Goel Ashish, Elias Joshua E, Eapen Chundamannil E, Ramakrishna Banumathi, Elias Elwyn
Department of Hepatology, Christian Medical College, Vellore, Tamil Nadu, India.
Addenbrooke's Hospital, Cambridge, UK.
J Clin Exp Hepatol. 2014 Sep;4(3):247-56. doi: 10.1016/j.jceh.2014.07.005. Epub 2014 Jul 28.
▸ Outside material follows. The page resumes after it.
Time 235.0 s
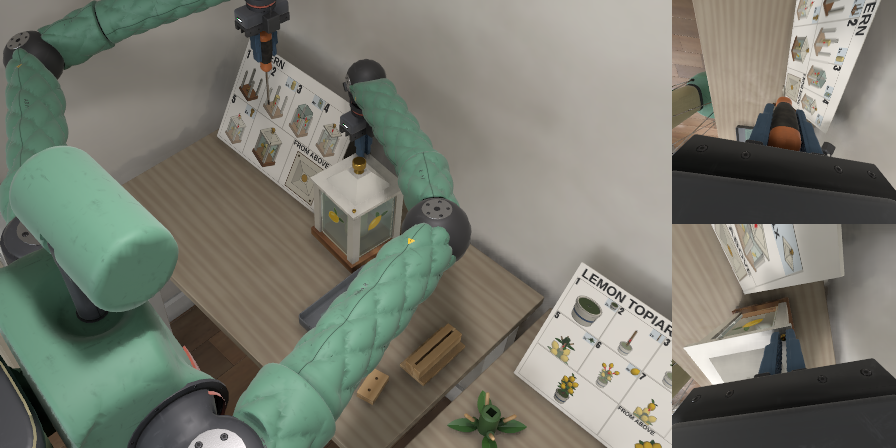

Chronic microangiopathy of portal venules results in idiopathic non-cirrhotic intrahepatic portal hypertension (NCIPH). Recent data suggest a role for vasoactive factors of portal venous origin in the pathogenesis of this 'pure' vasculopathy of the liver. Enteropathies (often silent), are an important 'driver' of this disease. NCIPH is under-recognized and often mis-labeled as cryptogenic cirrhosis. Liver biopsy is needed to prove the diagnosis of NCIPH. In these patients, with advancing disease and increased porto-systemic shunting, the portal venous vasoactive factors bypass the liver filter and contribute to the development of pulmonary vascular endothelial disorders-porto-pulmonary hypertension and hepato-pulmonary syndrome as well as mesangiocapillary glomerulonephritis. Prognosis in NCIPH patients is determined by presence, recognition and management of associated disorders. With better understanding of the pathogenesis of NCIPH, newer treatment options are being explored. Imbalance in ADAMTS 13 (a disintegrin and metalloprotease with thrombospondin type 1 motif, member 13): vWF (von-Willebrand factor) ratio is documented in NCIPH patients and may have a pathogenic role. Therapeutic interventions to correct this imbalance may prove to be important in the management of NCIPH.
门静脉小静脉的慢性微血管病导致特发性非肝硬化性肝内门静脉高压(NCIPH)。最近的数据表明,门静脉源性血管活性因子在这种肝脏“单纯”血管病的发病机制中起作用。肠道疾病(通常无症状)是这种疾病的重要“驱动因素”。NCIPH未得到充分认识,常被误诊为隐源性肝硬化。需要进行肝活检以证实NCIPH的诊断。在这些患者中,随着疾病进展和门体分流增加,门静脉血管活性因子绕过肝脏滤过器,导致肺血管内皮疾病——门肺高压和肝肺综合征以及系膜毛细血管性肾小球肾炎的发生。NCIPH患者的预后取决于相关疾病的存在、识别和管理。随着对NCIPH发病机制的更好理解,正在探索新的治疗选择。NCIPH患者中记录到ADAMTS 13(一种含血小板反应蛋白基序的解聚素和金属蛋白酶,成员13)与血管性血友病因子(vWF)的比例失衡,这可能具有致病作用。纠正这种失衡的治疗干预可能对NCIPH的管理很重要。